With stage two, extremists will find their stuff getting removed a lot more regularly.
But, almost certainly, that content will go away because the person is an extremist and so pinged the AIs radar as fitting a similar profile as a person who would be likely to eventually go off the deep end and post something patently criminal.
That’s not partisan, but partisans may well crowd to one side of the political spectrum. In that case, the algorithm, through purely impartial actions of foreigners with no political motives, working purely off laws restricting violence, nudity, etc. could indeed target one party over the other. But it will also target members of Earth Liberation Front more frequently than it will target members of the American Hiking Society. It’s purely looking for wackos, regardless of ideology.
So, in that respect, I would not worry about the big tech companies. Again, this isn’t a thing that I have personally worked on, but I can’t envision any reasonable way for partisan politics to have interceded, given the scale of the task and the people who would actually be doing the brunt of the work.
Where I think that the tech companies are being…dishonest or misleading, is in saying that they can’t do better and that the technology is just still a work in progress.
If I recall correctly, there’s about 1 police officer per 1000 people, in the US, and we can expect that that’s what it takes to get a fairly lawful society at the level we’re all comfortable living in.

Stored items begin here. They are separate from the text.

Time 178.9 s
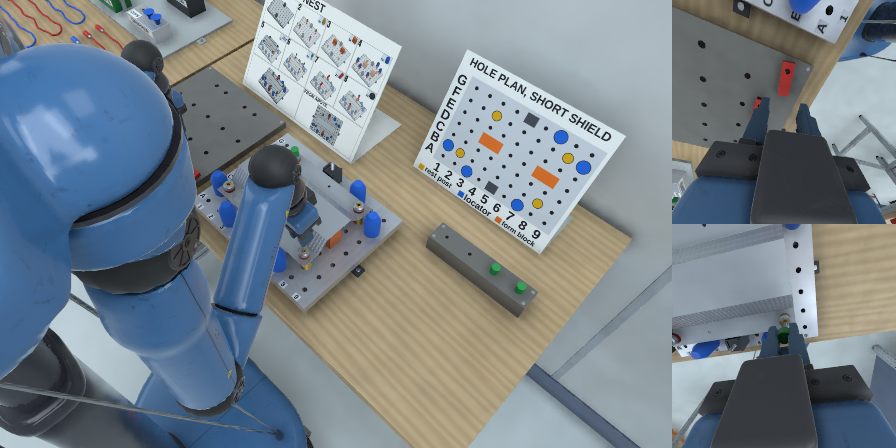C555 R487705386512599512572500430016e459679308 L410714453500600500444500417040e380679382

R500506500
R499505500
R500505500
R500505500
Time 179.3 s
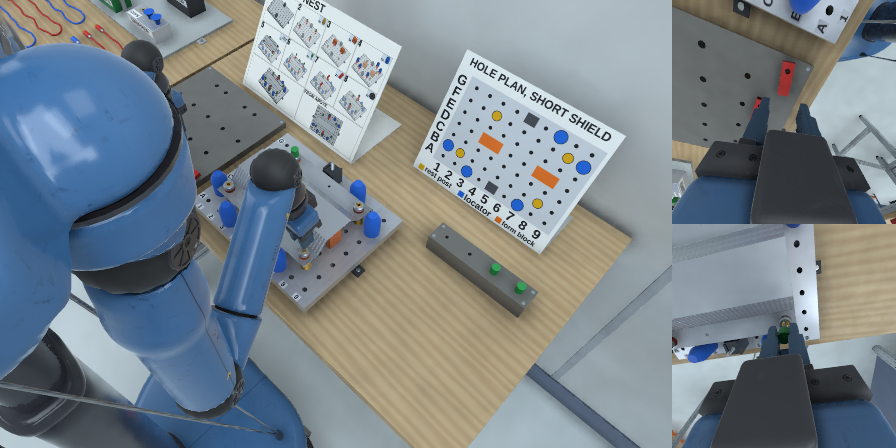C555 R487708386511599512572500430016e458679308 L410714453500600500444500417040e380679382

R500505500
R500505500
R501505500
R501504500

Online, the ratio of moderators to users is probably 1 to 100,000 or 1 to 1,000,000 - though, I grant that I’m just guessing. While it may be that AI helps that to ratio to be more reasonable than it would seem, if the target should be 1:1000, it probably doesn’t help that much beyond the simple system of having other users manually flagging content (which is, in essence, just the same as when a citizen calls 911 to report a crime).
Facebook could just hire more moderators. They are not poor. And while, yes, technology can and will get better and could possibly become good enough that it would require very few or even no human moderators to manage, we are not to that point yet and the job needs doing.
The problem of the social media platforms isn’t that they’re biased - on that they’re clean - it’s that they’re trying to pretend like the Internet can’t be policed because it just has “so many people”. That’s not the way it works. If 1 in 4 people is a neurosurgeon, it doesn’t matter whether you’re looking at a group of 400 people or 4 billion people, you’ll always have one neurosurgeon for every non-neurosurgeon, eager to get their trepanning on. There aren’t too many posts or people on the Internet, you’re just trying to be cheap and not hire enough moderators for them all.
(Granted, some companies, like YouTube, are operating at a loss and so it’s unreasonable to expect them to hire more people. But, contrariwise, that simply indicates that it may be time for the government to subsidize these efforts where it is needed, or create its own policing force for the Internet and create standardized protocols that allow their force to operate, independent of platform.)